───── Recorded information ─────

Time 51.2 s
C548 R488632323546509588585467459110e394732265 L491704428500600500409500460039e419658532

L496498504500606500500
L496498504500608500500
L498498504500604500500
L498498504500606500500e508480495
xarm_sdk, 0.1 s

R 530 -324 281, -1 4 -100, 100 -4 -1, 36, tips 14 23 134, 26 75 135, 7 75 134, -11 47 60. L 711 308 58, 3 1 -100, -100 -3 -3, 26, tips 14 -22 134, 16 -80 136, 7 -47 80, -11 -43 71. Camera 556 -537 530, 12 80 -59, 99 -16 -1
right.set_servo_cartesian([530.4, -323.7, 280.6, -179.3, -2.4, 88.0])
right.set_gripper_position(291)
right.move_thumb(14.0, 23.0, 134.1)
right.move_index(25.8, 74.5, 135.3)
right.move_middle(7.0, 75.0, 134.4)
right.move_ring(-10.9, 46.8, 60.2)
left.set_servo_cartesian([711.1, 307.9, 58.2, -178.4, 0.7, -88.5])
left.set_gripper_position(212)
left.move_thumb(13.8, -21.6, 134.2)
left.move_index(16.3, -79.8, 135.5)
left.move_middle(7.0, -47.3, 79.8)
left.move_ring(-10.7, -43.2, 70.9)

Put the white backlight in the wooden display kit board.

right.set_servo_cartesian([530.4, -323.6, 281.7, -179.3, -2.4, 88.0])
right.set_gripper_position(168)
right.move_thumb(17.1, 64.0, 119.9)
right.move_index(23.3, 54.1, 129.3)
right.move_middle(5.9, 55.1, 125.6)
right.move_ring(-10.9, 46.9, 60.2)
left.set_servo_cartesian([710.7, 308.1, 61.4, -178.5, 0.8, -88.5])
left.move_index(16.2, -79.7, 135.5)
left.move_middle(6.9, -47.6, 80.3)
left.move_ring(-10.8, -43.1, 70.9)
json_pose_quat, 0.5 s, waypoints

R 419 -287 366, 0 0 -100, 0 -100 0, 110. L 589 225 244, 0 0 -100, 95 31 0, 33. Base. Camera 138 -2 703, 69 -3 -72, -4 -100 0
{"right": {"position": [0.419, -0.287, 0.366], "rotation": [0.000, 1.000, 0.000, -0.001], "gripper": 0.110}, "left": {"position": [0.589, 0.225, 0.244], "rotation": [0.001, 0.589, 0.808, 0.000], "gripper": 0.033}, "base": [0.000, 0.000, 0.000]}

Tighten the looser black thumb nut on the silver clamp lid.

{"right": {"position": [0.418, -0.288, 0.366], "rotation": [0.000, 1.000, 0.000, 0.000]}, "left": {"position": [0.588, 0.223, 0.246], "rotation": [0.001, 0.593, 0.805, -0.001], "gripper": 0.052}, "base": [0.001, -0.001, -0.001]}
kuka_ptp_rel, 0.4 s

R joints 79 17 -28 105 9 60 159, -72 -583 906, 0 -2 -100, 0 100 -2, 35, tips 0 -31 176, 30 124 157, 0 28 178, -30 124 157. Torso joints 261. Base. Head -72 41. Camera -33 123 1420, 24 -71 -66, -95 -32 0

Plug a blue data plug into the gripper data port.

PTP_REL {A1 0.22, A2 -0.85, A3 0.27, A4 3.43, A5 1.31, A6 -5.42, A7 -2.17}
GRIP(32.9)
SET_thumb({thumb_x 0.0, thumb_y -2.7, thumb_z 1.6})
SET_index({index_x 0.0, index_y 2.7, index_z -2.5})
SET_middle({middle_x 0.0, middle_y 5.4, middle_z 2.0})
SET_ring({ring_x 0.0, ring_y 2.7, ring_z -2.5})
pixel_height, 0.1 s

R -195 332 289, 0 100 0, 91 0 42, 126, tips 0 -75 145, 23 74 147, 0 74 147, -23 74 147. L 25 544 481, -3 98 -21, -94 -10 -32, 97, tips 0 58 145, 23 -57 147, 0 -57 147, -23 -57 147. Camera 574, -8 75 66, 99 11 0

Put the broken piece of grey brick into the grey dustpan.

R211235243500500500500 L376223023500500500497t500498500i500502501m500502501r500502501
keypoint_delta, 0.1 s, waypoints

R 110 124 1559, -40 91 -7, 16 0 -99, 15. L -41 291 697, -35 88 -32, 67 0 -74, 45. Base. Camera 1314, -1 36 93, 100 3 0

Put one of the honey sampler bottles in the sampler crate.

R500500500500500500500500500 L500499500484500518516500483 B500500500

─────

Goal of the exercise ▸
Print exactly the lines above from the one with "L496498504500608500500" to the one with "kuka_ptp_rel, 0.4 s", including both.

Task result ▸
L496498504500608500500
L498498504500604500500
L498498504500606500500e508480495
xarm_sdk, 0.1 s

R 530 -324 281, -1 4 -100, 100 -4 -1, 36, tips 14 23 134, 26 75 135, 7 75 134, -11 47 60. L 711 308 58, 3 1 -100, -100 -3 -3, 26, tips 14 -22 134, 16 -80 136, 7 -47 80, -11 -43 71. Camera 556 -537 530, 12 80 -59, 99 -16 -1
right.set_servo_cartesian([530.4, -323.7, 280.6, -179.3, -2.4, 88.0])
right.set_gripper_position(291)
right.move_thumb(14.0, 23.0, 134.1)
right.move_index(25.8, 74.5, 135.3)
right.move_middle(7.0, 75.0, 134.4)
right.move_ring(-10.9, 46.8, 60.2)
left.set_servo_cartesian([711.1, 307.9, 58.2, -178.4, 0.7, -88.5])
left.set_gripper_position(212)
left.move_thumb(13.8, -21.6, 134.2)
left.move_index(16.3, -79.8, 135.5)
left.move_middle(7.0, -47.3, 79.8)
left.move_ring(-10.7, -43.2, 70.9)

Put the white backlight in the wooden display kit board.

right.set_servo_cartesian([530.4, -323.6, 281.7, -179.3, -2.4, 88.0])
right.set_gripper_position(168)
right.move_thumb(17.1, 64.0, 119.9)
right.move_index(23.3, 54.1, 129.3)
right.move_middle(5.9, 55.1, 125.6)
right.move_ring(-10.9, 46.9, 60.2)
left.set_servo_cartesian([710.7, 308.1, 61.4, -178.5, 0.8, -88.5])
left.move_index(16.2, -79.7, 135.5)
left.move_middle(6.9, -47.6, 80.3)
left.move_ring(-10.8, -43.1, 70.9)
json_pose_quat, 0.5 s, waypoints

R 419 -287 366, 0 0 -100, 0 -100 0, 110. L 589 225 244, 0 0 -100, 95 31 0, 33. Base. Camera 138 -2 703, 69 -3 -72, -4 -100 0
{"right": {"position": [0.419, -0.287, 0.366], "rotation": [0.000, 1.000, 0.000, -0.001], "gripper": 0.110}, "left": {"position": [0.589, 0.225, 0.244], "rotation": [0.001, 0.589, 0.808, 0.000], "gripper": 0.033}, "base": [0.000, 0.000, 0.000]}

Tighten the looser black thumb nut on the silver clamp lid.

{"right": {"position": [0.418, -0.288, 0.366], "rotation": [0.000, 1.000, 0.000, 0.000]}, "left": {"position": [0.588, 0.223, 0.246], "rotation": [0.001, 0.593, 0.805, -0.001], "gripper": 0.052}, "base": [0.001, -0.001, -0.001]}
kuka_ptp_rel, 0.4 s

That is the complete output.